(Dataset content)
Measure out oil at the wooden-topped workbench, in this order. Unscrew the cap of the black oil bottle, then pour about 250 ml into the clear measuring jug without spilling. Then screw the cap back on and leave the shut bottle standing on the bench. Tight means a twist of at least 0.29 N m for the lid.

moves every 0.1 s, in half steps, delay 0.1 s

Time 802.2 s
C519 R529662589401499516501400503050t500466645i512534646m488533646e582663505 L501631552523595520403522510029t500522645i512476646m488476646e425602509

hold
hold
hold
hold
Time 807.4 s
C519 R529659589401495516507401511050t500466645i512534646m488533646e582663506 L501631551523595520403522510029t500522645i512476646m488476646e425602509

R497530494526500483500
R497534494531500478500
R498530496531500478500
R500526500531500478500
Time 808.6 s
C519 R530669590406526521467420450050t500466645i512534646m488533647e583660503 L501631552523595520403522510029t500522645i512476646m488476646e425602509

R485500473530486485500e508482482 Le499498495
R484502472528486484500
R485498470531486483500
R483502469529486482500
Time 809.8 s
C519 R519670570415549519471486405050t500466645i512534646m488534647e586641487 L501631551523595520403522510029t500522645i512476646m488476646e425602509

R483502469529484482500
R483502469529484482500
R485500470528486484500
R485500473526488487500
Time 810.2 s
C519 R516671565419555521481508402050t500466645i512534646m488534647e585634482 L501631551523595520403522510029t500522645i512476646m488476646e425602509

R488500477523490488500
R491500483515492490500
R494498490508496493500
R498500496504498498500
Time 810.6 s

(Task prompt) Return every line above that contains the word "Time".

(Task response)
Time 802.2 s
Time 807.4 s
Time 808.6 s
Time 809.8 s
Time 810.2 s
Time 810.6 s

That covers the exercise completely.